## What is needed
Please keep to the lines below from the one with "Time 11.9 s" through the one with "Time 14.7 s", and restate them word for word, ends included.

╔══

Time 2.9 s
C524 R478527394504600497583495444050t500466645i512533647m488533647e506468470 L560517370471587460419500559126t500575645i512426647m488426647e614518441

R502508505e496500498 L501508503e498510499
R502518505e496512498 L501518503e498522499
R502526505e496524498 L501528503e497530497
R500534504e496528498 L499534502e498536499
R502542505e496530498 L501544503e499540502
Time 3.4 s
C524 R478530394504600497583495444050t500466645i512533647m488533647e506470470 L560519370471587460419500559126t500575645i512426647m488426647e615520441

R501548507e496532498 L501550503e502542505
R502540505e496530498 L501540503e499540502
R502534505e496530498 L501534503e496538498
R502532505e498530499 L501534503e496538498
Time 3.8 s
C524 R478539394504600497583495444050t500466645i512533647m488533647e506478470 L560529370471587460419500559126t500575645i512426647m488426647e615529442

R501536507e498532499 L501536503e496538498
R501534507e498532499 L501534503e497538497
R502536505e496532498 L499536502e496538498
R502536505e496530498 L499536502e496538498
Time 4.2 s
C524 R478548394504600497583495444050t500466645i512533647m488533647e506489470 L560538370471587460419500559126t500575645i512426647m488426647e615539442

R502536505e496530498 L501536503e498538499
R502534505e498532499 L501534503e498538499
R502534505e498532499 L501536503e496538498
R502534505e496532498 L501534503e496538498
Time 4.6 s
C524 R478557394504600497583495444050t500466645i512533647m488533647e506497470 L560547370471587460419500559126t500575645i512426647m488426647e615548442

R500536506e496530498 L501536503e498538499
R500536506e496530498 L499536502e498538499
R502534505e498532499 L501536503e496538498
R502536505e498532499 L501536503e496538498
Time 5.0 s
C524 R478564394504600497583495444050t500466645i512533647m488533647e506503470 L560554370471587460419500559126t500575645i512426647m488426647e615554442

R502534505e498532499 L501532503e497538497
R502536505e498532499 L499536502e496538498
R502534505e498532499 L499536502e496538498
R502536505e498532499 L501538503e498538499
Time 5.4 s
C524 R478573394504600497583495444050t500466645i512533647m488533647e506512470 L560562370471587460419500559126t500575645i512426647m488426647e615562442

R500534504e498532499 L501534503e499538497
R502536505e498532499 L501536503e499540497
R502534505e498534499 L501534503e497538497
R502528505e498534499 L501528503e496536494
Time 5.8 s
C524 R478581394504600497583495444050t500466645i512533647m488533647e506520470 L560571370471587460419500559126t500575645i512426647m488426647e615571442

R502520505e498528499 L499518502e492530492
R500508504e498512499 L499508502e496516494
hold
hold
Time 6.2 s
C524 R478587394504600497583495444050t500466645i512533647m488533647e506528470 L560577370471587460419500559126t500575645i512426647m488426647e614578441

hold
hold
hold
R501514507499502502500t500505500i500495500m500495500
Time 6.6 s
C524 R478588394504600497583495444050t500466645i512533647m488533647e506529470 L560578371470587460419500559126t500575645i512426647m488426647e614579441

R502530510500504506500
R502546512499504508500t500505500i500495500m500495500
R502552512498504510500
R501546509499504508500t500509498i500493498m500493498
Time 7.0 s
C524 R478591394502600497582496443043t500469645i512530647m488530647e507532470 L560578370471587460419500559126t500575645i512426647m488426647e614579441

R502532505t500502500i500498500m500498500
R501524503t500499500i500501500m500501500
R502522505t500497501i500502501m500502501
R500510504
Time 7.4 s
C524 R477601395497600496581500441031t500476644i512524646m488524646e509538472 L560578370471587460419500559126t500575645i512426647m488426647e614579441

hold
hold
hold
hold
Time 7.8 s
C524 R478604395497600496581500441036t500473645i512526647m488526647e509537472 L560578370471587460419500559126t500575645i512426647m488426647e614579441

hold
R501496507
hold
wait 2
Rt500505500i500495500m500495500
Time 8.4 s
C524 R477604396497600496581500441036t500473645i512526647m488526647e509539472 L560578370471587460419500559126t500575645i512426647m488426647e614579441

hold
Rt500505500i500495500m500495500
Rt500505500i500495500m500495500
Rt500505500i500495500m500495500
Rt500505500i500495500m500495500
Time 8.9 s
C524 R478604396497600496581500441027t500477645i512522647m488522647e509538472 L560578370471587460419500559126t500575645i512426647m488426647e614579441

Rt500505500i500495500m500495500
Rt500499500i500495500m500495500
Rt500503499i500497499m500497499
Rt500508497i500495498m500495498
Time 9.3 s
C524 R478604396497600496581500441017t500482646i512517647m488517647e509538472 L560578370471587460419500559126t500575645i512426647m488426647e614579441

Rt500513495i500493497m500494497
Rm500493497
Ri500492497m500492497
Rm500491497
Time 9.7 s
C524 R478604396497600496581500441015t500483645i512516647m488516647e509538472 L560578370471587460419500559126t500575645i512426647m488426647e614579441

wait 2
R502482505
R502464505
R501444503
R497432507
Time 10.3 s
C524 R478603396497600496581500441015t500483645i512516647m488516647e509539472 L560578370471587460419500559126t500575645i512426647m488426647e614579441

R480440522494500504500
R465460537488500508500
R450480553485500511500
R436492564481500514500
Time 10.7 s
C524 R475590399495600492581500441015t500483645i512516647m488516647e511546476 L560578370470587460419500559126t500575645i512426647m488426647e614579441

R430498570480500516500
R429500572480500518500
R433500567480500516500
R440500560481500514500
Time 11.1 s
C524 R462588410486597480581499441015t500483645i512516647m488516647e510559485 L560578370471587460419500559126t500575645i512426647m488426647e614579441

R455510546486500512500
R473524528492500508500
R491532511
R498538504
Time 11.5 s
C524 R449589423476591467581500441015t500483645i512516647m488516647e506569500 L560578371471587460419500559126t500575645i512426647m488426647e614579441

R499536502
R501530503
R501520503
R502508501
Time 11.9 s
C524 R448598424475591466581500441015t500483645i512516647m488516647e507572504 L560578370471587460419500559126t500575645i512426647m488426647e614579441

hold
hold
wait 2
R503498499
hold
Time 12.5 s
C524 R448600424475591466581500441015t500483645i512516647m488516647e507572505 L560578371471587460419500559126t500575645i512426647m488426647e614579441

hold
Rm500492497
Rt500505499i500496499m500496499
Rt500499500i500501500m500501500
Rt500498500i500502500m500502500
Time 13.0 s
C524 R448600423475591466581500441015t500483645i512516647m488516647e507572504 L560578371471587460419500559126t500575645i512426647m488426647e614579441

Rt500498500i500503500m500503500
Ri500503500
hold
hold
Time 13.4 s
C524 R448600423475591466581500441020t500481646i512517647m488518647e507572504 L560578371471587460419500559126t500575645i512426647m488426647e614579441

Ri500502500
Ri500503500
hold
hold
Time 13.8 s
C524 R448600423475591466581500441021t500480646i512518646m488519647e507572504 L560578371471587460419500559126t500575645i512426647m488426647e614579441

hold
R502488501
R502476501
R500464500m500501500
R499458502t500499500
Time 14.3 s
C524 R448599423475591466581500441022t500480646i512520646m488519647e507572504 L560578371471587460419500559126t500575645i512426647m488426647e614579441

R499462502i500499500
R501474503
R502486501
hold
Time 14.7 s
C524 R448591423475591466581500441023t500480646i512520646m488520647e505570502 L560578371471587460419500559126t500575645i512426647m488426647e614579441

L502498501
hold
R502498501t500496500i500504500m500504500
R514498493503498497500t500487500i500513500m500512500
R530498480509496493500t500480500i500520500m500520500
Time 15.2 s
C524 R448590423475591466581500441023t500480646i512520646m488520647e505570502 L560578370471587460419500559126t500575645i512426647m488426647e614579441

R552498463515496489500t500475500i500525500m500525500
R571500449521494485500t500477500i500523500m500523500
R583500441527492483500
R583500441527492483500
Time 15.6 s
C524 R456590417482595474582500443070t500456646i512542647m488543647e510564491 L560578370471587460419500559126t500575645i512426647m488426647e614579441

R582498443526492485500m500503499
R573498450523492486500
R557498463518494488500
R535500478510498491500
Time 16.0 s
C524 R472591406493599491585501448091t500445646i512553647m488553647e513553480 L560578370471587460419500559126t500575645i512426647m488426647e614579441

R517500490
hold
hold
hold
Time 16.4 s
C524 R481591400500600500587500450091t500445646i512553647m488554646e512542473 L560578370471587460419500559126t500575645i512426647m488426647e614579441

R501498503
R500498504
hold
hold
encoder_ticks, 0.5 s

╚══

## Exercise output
Time 11.9 s
C524 R448598424475591466581500441015t500483645i512516647m488516647e507572504 L560578370471587460419500559126t500575645i512426647m488426647e614579441

hold
hold
wait 2
R503498499
hold
Time 12.5 s
C524 R448600424475591466581500441015t500483645i512516647m488516647e507572505 L560578371471587460419500559126t500575645i512426647m488426647e614579441

hold
Rm500492497
Rt500505499i500496499m500496499
Rt500499500i500501500m500501500
Rt500498500i500502500m500502500
Time 13.0 s
C524 R448600423475591466581500441015t500483645i512516647m488516647e507572504 L560578371471587460419500559126t500575645i512426647m488426647e614579441

Rt500498500i500503500m500503500
Ri500503500
hold
hold
Time 13.4 s
C524 R448600423475591466581500441020t500481646i512517647m488518647e507572504 L560578371471587460419500559126t500575645i512426647m488426647e614579441

Ri500502500
Ri500503500
hold
hold
Time 13.8 s
C524 R448600423475591466581500441021t500480646i512518646m488519647e507572504 L560578371471587460419500559126t500575645i512426647m488426647e614579441

hold
R502488501
R502476501
R500464500m500501500
R499458502t500499500
Time 14.3 s
C524 R448599423475591466581500441022t500480646i512520646m488519647e507572504 L560578371471587460419500559126t500575645i512426647m488426647e614579441

R499462502i500499500
R501474503
R502486501
hold
Time 14.7 s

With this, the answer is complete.